GDI - European Genomic Data Infrastructure

Last updated on 26-9-2023 by Marie Malingreau
Project duration:
November 1, 2022
-
October 31, 2026

In short

The Genomics Data Infrastructure (GDI) project enables access to genomic and related phenotypic and clinical data across Europe. We do this by establishing a federated, sustainable and secure infrastructure to access the data. It builds on the outputs of the Beyond 1 Million Genomes (B1MG) project and realises the ambition of the 1+Million Genomes (1+MG) initiative, which has a Belgian Mirror Group, coördinated by Sciesano.

More info on the project website

Project description

This project accomplishes the 1+MG initiative’s ambition to enable secure access to genomics and corresponding clinical data across Europe by creating data infrastructure.
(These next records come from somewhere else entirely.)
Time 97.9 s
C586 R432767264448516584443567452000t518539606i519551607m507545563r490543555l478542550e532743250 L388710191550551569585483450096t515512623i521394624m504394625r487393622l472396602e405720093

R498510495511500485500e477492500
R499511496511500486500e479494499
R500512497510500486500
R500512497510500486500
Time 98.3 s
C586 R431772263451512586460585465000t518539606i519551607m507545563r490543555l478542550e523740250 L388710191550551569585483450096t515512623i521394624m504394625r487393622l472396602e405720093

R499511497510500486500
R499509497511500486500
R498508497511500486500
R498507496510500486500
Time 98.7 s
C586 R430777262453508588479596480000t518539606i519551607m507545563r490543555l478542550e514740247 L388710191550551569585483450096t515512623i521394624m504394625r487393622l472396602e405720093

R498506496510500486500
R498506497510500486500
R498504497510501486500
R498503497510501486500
The project involves a consortium of partners from 20 European countries and facilitates a cross-border federated network of national genome collections for biomedical research and personalised medicine solutions. The GDI project aims to unlock a data network of over one million genome sequences for research and clinical reference. This creates unprecedented opportunities for transnational and multi-stakeholder actions in personalised medicine for common, rare and infectious diseases.

Authorised data users, such as clinicians, researchers and innovators, will be able to advance understanding of genomics for more precise and faster clinical decision-making, diagnostics, treatments and predictive medicine, and for improved public health measures to benefit European citizens, healthcare systems and the overall economy. 

As a critical component of Europe’s ambition to lead the integration of genomics into healthcare, the GDI project makes data accessible for research, clinical reference and policy development uses through three key ‘pillars’:

  1. Long term sustainability (governance model, legal framework, financial plan for the infrastructure)
  2. Infrastructure deployment (Interoperability of European data resources)
  3. Use cases (e.g. cancer and infectious disease data)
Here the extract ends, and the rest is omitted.